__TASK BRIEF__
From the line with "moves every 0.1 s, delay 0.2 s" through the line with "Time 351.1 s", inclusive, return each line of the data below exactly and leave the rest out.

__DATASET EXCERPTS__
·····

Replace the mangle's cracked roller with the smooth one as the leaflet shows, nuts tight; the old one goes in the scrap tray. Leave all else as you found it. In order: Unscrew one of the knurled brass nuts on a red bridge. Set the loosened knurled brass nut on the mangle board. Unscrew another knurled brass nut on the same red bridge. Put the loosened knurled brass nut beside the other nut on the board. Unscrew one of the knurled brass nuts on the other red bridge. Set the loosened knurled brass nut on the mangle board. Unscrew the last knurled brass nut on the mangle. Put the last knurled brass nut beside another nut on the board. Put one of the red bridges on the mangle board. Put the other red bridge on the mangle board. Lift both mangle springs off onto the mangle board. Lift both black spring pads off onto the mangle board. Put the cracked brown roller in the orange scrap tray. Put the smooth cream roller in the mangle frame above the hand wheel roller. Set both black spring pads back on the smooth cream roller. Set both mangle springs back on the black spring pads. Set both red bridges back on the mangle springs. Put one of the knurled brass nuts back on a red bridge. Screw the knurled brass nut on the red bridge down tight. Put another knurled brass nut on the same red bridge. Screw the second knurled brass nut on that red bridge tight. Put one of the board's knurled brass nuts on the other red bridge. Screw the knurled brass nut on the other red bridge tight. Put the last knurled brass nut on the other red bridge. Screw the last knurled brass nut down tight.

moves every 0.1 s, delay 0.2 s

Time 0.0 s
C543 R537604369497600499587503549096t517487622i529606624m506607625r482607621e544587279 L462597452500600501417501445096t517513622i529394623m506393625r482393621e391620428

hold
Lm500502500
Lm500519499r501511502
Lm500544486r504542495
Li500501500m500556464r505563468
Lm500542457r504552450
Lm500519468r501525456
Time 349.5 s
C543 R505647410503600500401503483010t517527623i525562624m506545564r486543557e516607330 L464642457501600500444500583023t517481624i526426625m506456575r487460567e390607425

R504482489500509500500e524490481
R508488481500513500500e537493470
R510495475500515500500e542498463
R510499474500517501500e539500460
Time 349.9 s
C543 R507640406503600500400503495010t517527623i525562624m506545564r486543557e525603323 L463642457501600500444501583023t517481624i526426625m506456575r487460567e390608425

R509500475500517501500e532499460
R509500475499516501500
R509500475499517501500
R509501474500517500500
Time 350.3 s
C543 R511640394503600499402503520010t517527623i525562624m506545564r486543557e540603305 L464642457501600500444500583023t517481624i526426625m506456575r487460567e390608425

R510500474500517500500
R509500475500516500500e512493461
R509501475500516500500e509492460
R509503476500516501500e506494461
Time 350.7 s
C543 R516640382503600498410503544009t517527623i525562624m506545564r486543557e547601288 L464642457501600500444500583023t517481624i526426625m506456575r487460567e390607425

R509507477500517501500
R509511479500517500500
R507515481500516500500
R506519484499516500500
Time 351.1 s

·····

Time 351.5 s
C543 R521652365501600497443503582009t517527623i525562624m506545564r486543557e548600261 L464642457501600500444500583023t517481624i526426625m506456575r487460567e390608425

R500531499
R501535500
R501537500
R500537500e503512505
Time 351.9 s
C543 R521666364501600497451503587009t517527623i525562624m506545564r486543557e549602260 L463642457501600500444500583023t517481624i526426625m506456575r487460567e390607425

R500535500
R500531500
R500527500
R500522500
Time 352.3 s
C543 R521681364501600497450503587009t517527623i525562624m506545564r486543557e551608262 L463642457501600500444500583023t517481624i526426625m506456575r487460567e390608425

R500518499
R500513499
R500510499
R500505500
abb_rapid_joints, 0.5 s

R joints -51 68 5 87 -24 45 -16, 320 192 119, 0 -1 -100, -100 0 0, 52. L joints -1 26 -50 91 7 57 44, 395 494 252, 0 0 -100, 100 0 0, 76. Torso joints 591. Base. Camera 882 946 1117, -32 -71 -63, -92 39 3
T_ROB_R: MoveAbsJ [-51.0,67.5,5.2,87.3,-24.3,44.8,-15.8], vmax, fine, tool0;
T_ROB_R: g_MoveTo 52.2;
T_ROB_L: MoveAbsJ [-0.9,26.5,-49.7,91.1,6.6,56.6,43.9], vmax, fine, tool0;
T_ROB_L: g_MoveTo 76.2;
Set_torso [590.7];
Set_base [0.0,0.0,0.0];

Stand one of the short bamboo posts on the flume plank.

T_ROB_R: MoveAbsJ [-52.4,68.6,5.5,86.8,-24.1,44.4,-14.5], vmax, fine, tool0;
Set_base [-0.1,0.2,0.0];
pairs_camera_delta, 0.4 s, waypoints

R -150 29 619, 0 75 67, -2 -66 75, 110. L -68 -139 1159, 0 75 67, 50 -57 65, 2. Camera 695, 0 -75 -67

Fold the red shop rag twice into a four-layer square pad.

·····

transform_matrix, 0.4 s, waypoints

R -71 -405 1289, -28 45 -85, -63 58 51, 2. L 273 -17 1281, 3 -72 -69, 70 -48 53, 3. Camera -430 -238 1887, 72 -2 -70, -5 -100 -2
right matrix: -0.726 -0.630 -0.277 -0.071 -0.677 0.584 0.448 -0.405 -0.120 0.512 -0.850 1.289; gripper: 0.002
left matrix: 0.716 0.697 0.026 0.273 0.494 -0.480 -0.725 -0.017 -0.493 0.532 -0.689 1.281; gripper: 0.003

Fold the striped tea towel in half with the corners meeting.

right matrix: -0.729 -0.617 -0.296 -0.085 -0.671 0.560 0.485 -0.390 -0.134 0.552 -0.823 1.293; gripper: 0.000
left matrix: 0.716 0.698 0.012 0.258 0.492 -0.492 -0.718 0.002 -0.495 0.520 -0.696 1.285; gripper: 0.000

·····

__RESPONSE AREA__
moves every 0.1 s, delay 0.2 s

Time 0.0 s
C543 R537604369497600499587503549096t517487622i529606624m506607625r482607621e544587279 L462597452500600501417501445096t517513622i529394623m506393625r482393621e391620428

hold
Lm500502500
Lm500519499r501511502
Lm500544486r504542495
Li500501500m500556464r505563468
Lm500542457r504552450
Lm500519468r501525456
Time 349.5 s
C543 R505647410503600500401503483010t517527623i525562624m506545564r486543557e516607330 L464642457501600500444500583023t517481624i526426625m506456575r487460567e390607425

R504482489500509500500e524490481
R508488481500513500500e537493470
R510495475500515500500e542498463
R510499474500517501500e539500460
Time 349.9 s
C543 R507640406503600500400503495010t517527623i525562624m506545564r486543557e525603323 L463642457501600500444501583023t517481624i526426625m506456575r487460567e390608425

R509500475500517501500e532499460
R509500475499516501500
R509500475499517501500
R509501474500517500500
Time 350.3 s
C543 R511640394503600499402503520010t517527623i525562624m506545564r486543557e540603305 L464642457501600500444500583023t517481624i526426625m506456575r487460567e390608425

R510500474500517500500
R509500475500516500500e512493461
R509501475500516500500e509492460
R509503476500516501500e506494461
Time 350.7 s
C543 R516640382503600498410503544009t517527623i525562624m506545564r486543557e547601288 L464642457501600500444500583023t517481624i526426625m506456575r487460567e390607425

R509507477500517501500
R509511479500517500500
R507515481500516500500
R506519484499516500500
Time 351.1 s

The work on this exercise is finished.